Selon lui, il a tenté de consulter des autochtones qui ne voulaient pas parler parce qu’ils ne comprenaient pas son mandat. « Le gouvernement m’a nommé sans les consulter, ils ont voulu consulter directement avec le gouvernement, alors ils se demandent pourquoi m’avoir choisi comme représentant. Pour eux, ce n’était pas nécessaire d’avoir un représentant spécial. Mon rôle a commencé au le Sud-Ouest de la Nouvelle-Écosse, mais mon mandat est spécifique aux titulaires des droits de pêche des autochtones dans toutes les provinces de l’Atlantique, non seulement en Nouvelle-Écosse, au Nouveau-Brunswick, à l’Île-du-Prince-Édouard et à Terre-Neuve-et-Labrador, mais aussi dans une partie de Gaspésie, selon les droits de pêche établis par la décision Marshall », a-t-il expliqué.

Selon l’arrêt Marshall de 1999, la Cour suprême du Canada a confirmé que les traités garantissaient le droit de pratiquer la chasse, la pêche et la cueillette à des fins de subsistance convenable en vertu des traités de paix et d’amitié de 1760 -1761. Il existe 35 communautés des Premières Nations autochtones dans les Maritimes et en Gaspésie qui sont concernées par l’arrêt Marshall.    

La Cour suprême n’a pas fourni une définition claire de ce qu’englobe la subsistance convenable, laissant plutôt aux parties le soin de déterminer le champ d’applications de ce droit, tout en reconnaissant que le gouvernement fédéral a le pouvoir de réglementer la pêche autochtone à des fins de subsistance convenable lorsque cela est justifié par des raisons de conservation ou autres, selon le rapport. Depuis bientôt 22 ans, cette réglementation n’a pas été établie.

Malgré le nombre d’initiatives prises depuis 1999, il semble y avoir un manque de progrès du côté de la mise en œuvre de l’arrêt Marshall, a précisé l’auteur du rapport. La Première Nation Sipekne’katik a lancé une pêche au homard dans la Baie Sainte-Marie en invoquant son droit de pêcher à des fins de subsistance convenable. Cette pêche a été menée en dehors de la saison réglementaire pour les titulaires de pêche commerciale du homard dans la zone concernée de pêche du homard (zone 34). Les pêcheurs de Sipekne’katik, avec leur chef Mike Sack, ont élaboré leurs propres plans de pêche auto-réglementée et ils ont délivré des permis et des étiquettes à sept membres de leur communauté le 17 septembre dernier.   

Les pêcheurs locaux du Sud-Ouest ont protesté contre cette pêche hors-saison en affrontant les pêcheurs autochtones venus d’aussi loin que 270 kilomètres. D’où la confrontation qui a eu lieu dans la région de Clare surtout à l’automne dernier, déclenchant une pêche de subsistance dans la région.
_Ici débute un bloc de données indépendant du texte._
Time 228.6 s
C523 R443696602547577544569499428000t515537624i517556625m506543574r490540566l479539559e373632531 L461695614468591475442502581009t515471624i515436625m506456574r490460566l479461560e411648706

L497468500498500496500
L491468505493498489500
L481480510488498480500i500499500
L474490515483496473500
Selon ce qu’il a entendu, monsieur Surette a noté qu’il y a de nombreux processus et dossiers qui devront être abordés pour aller de l’avant de manière constructive relativement à la réconciliation avec les peuples autochtones et à leur droit de pêcher pour assurer une subsistance convenable. 

« Au cours de mes discussions, les autochtones et les non-autochtones ont tous soulevé l’importance que toutes les parties se respectent, selon Allister Surette. Tous les intervenants partagent les mêmes ressources physiques et naturelles. »
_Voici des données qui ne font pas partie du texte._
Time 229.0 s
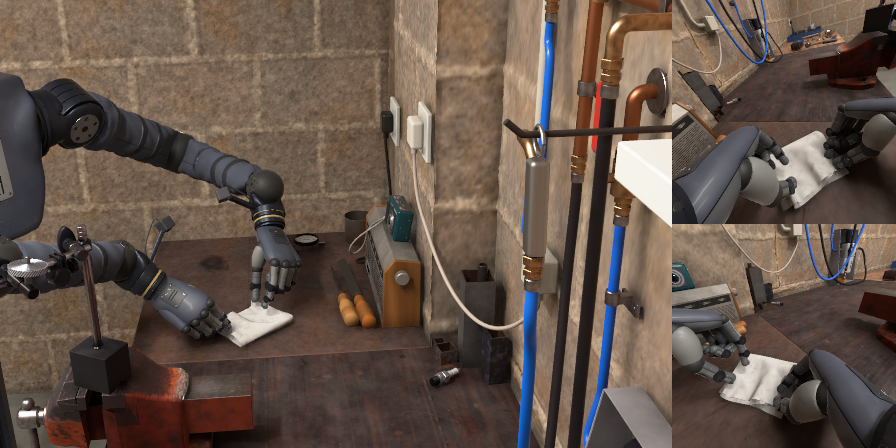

Il a abordé les principaux enjeux, dont : 1) le manque de confiance et de respect, d’où la méfiance envers les directives du gouvernement fédéral, 2) les efforts d’établissement de relations qui doivent être une priorité, surtout le dialogue entre toutes les parties, 3) la complexité de la situation et la mise en œuvre des décisions des tribunaux concernant les droits issus des traités qui comportent de multiples facettes. Il faut trouver, selon les personnes interviewées, une façon ordonnée et éclairée de résoudre ce problème, 4) de meilleurs échanges et une communication de renseignements factuels, car ce n’est pas clair, et il y a des différentes façons d’interpréter les règlements de la décision Marshall qui ne sont pas spécifiques, 5) la transparence, le dialogue et la contribution, d’où la frustration, 6) les négociations concernant les ententes de réconciliation et de reconnaissance des droits de pêche. Toutes les parties ont exprimé leur frustration et remis en question ce processus et 7) l’application de la Loi, surtout en l’absence de directives claires de la part du gouvernement du Canada en matière du droit de pêcher à des fins de subsistance convenable. 
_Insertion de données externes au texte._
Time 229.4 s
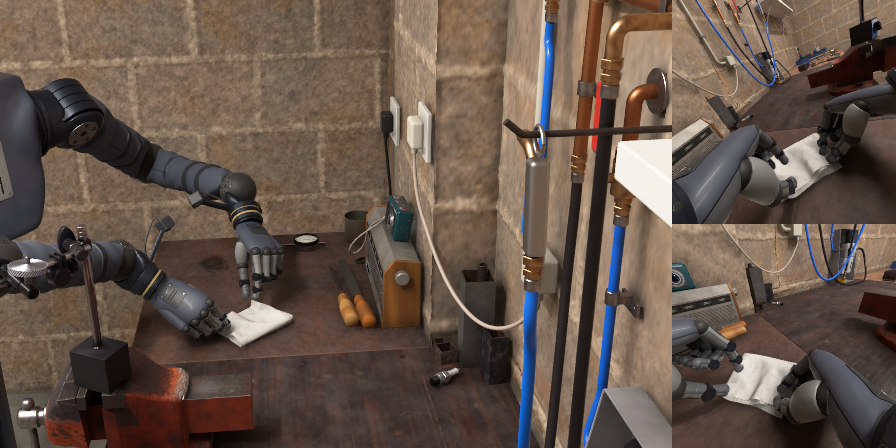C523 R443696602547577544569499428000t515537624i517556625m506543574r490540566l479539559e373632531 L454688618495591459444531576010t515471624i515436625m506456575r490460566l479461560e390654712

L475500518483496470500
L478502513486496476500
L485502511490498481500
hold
« Toutes les parties que j’ai interrogées reconnaissent l’importance de la pêche le homard, un moteur économique clé de nos collectivités côtières et des provinces de l’Atlantique, et qu’il ne serait dans l’intérêt de personne de mettre cette industrie en péril », selon le rapport. Il suggère de plus que les droits issus des traités, de l’histoire et de la culture des autochtones ainsi que le marché du homard soient abordés pour favoriser les dialogues positifs et bénéfiques. 

Les prochaines étapes de sa consultation auprès des intervenants en pêche du homard concernent les points possibles suivants : 1) un centre d’échange d’information facilitant l’accès à des informations officielles, concrètes et pertinentes. Il y a selon lui un manque d’information qui sort des deux groupes et des autorités. « Les pêcheurs locaux n’ont aucune place dans les négociations nationales, il faut les garder au courant et les consulter, selon lui.  Il y a un manque d’information et de mauvaises informations qui sortent de différents groupes », 2) un groupe de référence visant à favoriser la transparence et le renforcement de la mobilisation de l’industrie commerciale dans les questions d’intérêt des préoccupations relatives à l’accès des autochtones à la pêche et 3) les forums de discussions, soit la nécessité de créer un site sûr où les parties régionales et locales pourront discuter de questions importantes et laisser de côté les émotions extrêmes en se rassemblant sans émotion autour d’une même table. 

« Je me réjouis en particulier de poursuivre un dialogue constructif avec les dirigeants des Premières Nations en Nouvelle-Écosse et d’ailleurs. J’utiliserai les observations formulées jusqu’à présent. J’ai aussi hâte de recueillir plus d’informations et les points de vue ainsi que de connaître les engagements des parties relativement à ces lieux et forums. »

Le consultant dit avoir reçu très peu d’objections de la part des pêcheurs commerciaux de la région si les autochtones pêchaient durant la saison de pêche établie par le ministère des Pêches et Océans. Il a comparé la situation de la Baie Sainte-Marie à celle de la région de Saint-Pierre, au Cap-Breton, où les autochtones ont là aussi réclamé leurs droits de pêche au homard et où là aussi cette pêche a été contestée. « Là, le cas est semblable, c’est différent, mais semblable. Il y a eu beaucoup plus d’émotions et de tension au Sud-Ouest. Il faut maintenant faire de quoi plus tôt que plus tard afin d’éviter les tensions comme l’an passé », selon lui.